Расследование убийства Российской Императорской семьи. Избранные главы - стр. 35
В своем дневнике графиня Гендрикова отмечает:
«27 января. В церкви не были. Солдаты постановили пускать в церковь только по большим праздникам.
15 февраля. Солдатский комитет не позволил нам и сегодня пойти в церковь.
17 февраля. Вчера и сегодня службы дома».
Службы дома осуществлялись под присмотром солдата, и они проходили не без осложнений. Однажды солдат услышал в молитве имя Святой Царицы Александры, не понял смысла молитвы и поднял скандал. Кобылинский едва утихомирил его.
Также без всякого видимого повода солдаты решили выселить людей из свиты и прислуги, живших в доме купца Корнилова, и поселить всех в доме губернатора. Так и было сделано.
А еще они долго обсуждали вопрос о снятии погон с офицеров. Они потребовали через Кобылинского, чтобы Царь снял свои. Кобылинский, чтобы избежать этого оскорбления Императора, попытался урезонить солдат. Те грозили применением силы. И Император вынужден был подчиниться.

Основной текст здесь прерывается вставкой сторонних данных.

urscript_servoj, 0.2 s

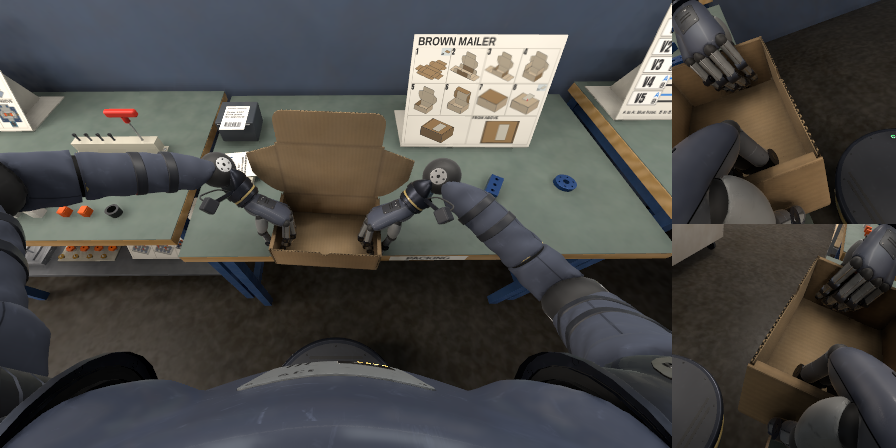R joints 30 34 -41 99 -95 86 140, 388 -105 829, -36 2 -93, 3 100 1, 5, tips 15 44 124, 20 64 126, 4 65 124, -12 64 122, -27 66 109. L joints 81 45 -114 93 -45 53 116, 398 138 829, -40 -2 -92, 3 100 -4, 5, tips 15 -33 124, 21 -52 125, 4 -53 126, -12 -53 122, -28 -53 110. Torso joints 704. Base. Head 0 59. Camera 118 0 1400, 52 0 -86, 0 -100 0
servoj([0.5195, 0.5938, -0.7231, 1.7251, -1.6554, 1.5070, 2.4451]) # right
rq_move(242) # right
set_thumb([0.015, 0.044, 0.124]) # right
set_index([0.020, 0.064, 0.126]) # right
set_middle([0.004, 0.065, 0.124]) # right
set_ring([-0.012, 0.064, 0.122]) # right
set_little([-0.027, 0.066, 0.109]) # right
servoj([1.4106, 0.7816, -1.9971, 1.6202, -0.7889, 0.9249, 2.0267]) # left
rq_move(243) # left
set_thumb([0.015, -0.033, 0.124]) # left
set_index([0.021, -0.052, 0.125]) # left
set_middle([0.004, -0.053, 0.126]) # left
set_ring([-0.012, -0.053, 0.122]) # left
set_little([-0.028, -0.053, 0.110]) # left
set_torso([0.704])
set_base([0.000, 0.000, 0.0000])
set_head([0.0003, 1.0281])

Однако я должен сказать, что рядом с солдатами, отравлявшими жизнь в Тобольске, были и другие, как и в Царском Селе, движимые иными чувствами по отношению к государям. Вот что рассказывает Теглева:
«Они делились на два лагеря: одни относились к семье хорошо, другие – напротив. Когда дежурили первые, Император ходил к ним в караульное помещение, разговаривал с ними и играл в шашки. Алексей и великие княжны часто сопровождали его».
Эти солдаты скрывали свои чувства от товарищей, но они тайно приходили выразить их царю в его кабинет.
Показания Кобылинского:
«Когда хорошие солдаты, настоящие, покидали Тобольск, они тихо поднимались в кабинет Императора, чтобы попрощаться и поцеловаться с ним».
Дневник Гендриковой формален в этом смысле. Там мы читаем:
«14 февраля 1918 года. Вчера и сегодня отбыл лучший отряд солдат 4-го полка.
25 февраля 1918 года. Вчера и сегодня уехали три большие партии солдат. Из 350 человек, приехавших с нами, остались всего приблизительно человек 150. Жаль, что нас покинули лучшие».
Я не могу назвать ни одного офицера, который бы в Тобольске сделал что-то плохое Императорской семье.
Рассказывая выше об отношении офицеров в Царском Селе, я выделил личность полковника Кобылинского, оставив за собой право изучить его отношение в конце периода заточения в Тобольске.
Евгений Степанович Кобылинский был офицером лейб-гвардии Петроградского полка. Он принял участие в Великой войне и был ранен в боях под Лодзью. После выздоровления он вернулся на фронт и был сильно контужен в боях под Старой Гутой. Он снова вернулся на фронт, но контузия повлекла за собой острый нефрит, и он был признан небоеспособным. Генерал Корнилов, по своей собственной инициативе, назначил его комендантом гарнизона в Царском Селе, и в этой должности он прибыл в Тобольск.
В исключительно трудном положении он до конца проявил особую преданность царю, отдав ему свои последние силы.
Вот показания свидетельницы Эрсберг:
«Кобылинский продемонстрировал великую душевную доброту. Он любил царя и его семью, и они все очень хорошо относились к нему. Он был полон предупредительности, но из-за распущенных солдат ему приходилось быть весьма осмотрительным. Однако он проявлял большой такт. Без него, я уверена, Императорской семье пришлось бы сильно страдать».
Другие свидетели говорят, практически, то же самое.